Reasons for disagreement between proxy-report and self-report rating of symptoms in children receiving cancer therapies.

Purpose To qualitatively describe reasons for disagreement in ratings of bothersome symptoms between child self-report and parent proxy-report. Methods We enrolled child and parent dyads, who understood English and where children (4-18 years of age) were diagnosed with cancer or were hematopoietic stem cell transplantation (HSCT) recipients. Each child and parent separately reported symptoms using self-report or proxy-report Symptom Screening in Pediatrics Tool (SSPedi). We then used semi-structured interviews to elicit reasons for discrepancies in symptom reporting. Results We enrolled 12 dyads in each of four age cohorts, resulting in 48 dyads. Forty-one dyads (85.4%) had disagreement in rating the presence or absence of at least one symptom.

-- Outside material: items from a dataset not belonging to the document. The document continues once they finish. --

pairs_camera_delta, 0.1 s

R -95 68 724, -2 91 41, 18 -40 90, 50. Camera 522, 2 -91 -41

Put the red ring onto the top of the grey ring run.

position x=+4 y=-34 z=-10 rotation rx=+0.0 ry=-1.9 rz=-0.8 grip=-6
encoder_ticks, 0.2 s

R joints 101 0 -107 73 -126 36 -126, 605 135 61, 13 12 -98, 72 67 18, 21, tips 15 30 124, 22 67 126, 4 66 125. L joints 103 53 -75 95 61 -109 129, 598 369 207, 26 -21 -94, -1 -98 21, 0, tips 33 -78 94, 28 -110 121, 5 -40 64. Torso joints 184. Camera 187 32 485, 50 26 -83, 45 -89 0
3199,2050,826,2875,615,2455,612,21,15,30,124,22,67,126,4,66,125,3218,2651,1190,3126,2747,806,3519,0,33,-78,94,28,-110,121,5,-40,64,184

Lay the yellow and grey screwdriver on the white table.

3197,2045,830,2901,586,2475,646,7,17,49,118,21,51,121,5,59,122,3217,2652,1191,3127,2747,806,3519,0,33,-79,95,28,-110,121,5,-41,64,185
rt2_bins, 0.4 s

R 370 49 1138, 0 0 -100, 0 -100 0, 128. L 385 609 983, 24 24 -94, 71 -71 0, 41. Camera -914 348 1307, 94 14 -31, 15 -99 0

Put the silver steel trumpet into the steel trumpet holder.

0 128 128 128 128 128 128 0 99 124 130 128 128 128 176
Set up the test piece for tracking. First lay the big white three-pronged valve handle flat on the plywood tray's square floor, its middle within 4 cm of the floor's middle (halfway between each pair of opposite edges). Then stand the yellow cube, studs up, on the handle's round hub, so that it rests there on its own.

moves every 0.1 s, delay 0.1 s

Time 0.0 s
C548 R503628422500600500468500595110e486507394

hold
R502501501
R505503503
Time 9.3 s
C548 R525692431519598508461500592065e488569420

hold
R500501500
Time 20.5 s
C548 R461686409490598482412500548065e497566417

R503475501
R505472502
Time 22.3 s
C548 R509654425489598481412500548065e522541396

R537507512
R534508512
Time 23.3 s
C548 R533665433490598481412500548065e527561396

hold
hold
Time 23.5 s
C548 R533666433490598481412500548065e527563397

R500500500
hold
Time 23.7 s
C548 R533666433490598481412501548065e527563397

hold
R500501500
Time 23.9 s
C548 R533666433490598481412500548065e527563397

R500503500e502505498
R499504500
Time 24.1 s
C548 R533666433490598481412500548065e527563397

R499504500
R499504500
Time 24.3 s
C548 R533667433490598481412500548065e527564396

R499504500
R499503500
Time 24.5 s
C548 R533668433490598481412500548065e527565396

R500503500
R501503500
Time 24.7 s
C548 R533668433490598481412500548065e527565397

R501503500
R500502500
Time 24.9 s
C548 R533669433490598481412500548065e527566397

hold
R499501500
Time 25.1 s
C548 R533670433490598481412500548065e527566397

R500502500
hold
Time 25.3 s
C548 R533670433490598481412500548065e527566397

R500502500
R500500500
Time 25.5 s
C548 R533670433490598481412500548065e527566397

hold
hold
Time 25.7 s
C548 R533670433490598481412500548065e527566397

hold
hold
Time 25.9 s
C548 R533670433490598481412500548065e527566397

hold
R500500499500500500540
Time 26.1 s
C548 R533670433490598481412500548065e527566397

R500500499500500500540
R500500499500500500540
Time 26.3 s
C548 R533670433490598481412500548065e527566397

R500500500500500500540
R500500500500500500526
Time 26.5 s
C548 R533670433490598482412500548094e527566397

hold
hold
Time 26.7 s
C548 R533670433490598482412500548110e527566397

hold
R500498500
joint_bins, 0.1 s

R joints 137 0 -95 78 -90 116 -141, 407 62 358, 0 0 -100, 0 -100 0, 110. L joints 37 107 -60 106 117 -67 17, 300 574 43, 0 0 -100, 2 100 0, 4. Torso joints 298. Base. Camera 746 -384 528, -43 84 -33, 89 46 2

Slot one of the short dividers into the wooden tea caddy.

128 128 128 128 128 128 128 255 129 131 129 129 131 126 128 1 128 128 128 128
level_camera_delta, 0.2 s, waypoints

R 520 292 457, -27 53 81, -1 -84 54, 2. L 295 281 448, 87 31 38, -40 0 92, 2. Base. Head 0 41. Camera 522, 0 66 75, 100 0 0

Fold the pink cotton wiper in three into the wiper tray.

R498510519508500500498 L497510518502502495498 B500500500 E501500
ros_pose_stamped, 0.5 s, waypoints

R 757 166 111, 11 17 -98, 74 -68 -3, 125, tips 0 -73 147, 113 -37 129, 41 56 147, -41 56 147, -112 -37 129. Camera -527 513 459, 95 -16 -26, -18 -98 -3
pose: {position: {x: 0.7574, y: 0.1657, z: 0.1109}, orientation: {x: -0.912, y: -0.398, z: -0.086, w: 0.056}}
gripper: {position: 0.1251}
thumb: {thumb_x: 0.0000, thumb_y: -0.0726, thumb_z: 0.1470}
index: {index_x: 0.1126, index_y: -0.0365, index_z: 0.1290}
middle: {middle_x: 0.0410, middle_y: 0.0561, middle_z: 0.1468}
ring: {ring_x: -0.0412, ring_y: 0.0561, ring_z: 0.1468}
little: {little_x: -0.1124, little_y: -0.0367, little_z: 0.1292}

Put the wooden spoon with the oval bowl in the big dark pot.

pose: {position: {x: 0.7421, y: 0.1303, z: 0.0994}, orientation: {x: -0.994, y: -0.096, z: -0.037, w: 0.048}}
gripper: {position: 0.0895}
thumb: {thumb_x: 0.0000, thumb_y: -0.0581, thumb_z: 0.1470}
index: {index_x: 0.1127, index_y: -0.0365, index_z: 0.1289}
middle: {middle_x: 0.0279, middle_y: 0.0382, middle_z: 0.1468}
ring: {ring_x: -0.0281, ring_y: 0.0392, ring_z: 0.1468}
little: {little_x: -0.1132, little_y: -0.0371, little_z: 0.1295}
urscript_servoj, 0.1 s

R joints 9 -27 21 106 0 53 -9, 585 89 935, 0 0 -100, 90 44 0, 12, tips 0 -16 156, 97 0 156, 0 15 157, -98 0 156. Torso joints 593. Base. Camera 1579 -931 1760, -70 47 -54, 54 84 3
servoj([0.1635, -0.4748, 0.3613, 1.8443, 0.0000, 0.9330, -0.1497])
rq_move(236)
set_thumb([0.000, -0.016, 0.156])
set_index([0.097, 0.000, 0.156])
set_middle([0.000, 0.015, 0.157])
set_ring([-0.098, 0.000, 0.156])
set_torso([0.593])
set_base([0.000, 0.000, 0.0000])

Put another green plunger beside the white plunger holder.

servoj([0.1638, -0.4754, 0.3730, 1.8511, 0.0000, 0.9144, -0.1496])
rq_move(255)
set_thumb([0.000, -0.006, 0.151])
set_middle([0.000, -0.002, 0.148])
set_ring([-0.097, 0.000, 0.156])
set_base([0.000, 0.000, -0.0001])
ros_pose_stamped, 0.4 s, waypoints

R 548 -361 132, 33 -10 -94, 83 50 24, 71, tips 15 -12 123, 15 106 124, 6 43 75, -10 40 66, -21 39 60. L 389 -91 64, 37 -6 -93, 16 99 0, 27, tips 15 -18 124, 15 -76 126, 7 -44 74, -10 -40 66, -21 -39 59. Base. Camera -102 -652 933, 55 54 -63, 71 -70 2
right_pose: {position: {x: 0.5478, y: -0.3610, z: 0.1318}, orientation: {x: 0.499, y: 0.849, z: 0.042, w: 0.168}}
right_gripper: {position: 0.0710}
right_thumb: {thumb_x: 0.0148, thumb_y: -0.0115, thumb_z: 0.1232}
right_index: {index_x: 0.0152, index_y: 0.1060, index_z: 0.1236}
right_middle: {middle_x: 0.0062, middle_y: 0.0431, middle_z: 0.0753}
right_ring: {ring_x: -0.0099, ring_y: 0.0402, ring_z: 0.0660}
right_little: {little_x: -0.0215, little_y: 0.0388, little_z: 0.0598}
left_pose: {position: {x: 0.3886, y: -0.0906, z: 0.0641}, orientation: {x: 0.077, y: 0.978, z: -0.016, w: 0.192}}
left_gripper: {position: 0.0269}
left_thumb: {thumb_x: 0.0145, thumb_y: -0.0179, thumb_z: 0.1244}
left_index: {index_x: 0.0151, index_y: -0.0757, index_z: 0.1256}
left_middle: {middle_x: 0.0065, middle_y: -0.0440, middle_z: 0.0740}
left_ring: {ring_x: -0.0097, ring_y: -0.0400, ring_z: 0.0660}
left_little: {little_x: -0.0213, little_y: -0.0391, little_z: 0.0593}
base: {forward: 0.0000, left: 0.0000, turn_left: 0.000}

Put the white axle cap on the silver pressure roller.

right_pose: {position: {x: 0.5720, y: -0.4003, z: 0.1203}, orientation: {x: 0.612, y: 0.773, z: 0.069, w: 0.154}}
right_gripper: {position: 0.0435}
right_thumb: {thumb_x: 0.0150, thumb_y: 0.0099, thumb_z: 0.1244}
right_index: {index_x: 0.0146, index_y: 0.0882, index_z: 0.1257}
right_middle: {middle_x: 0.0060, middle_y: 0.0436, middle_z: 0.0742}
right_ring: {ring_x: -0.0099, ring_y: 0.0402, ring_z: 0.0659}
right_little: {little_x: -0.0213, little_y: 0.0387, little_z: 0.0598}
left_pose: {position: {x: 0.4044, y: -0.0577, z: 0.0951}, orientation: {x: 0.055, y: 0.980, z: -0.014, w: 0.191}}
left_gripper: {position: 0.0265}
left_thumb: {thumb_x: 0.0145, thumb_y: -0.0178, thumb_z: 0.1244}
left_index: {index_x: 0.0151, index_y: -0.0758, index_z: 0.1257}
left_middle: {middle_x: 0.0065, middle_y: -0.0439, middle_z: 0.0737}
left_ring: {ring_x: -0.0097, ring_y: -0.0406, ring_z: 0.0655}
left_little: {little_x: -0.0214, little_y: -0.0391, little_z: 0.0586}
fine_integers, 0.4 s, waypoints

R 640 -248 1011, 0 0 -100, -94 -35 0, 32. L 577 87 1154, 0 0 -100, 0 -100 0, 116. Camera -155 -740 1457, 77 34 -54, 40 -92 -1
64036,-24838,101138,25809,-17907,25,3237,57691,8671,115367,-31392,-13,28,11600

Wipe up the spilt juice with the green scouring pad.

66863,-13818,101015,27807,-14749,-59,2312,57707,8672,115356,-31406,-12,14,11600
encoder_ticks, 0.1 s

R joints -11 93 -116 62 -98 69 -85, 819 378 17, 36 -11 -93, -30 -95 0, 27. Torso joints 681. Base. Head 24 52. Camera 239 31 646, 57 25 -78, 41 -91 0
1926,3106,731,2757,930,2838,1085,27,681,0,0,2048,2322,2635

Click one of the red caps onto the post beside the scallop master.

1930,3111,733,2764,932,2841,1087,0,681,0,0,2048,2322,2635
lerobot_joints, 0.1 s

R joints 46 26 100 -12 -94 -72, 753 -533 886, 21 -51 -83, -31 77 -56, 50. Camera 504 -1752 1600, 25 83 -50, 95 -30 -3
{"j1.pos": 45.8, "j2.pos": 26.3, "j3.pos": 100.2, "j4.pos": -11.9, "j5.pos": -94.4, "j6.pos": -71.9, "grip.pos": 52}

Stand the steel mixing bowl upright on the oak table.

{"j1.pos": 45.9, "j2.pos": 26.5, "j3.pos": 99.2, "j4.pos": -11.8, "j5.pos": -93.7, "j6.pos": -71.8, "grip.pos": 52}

Themes identified as reasons for disagreement included (1) perception, differing perception of symptom or availability or palatability of intervention; (2) understanding, difficulty orienting to time frame or concept of bother; (3) lack of communication, including child not acknowledging or talking about experiences; (4) projection, of how the parent felt or how they assumed the child would feel; and (5) discrepancy, in how the amount of symptom bother that was initially reported on SSPedi, by either child or parent, did not align with what was reported during the dyad discussion. Conclusion We identified themes that explained disagreement in ratings of bothersome symptoms between child self-report and parent proxy-report. Some disagreement may be reduced by enhancing communication about symptom reporting between child and parent. Future research should focus on methods of symptom screening that encourage communication between children with cancer and their caregivers.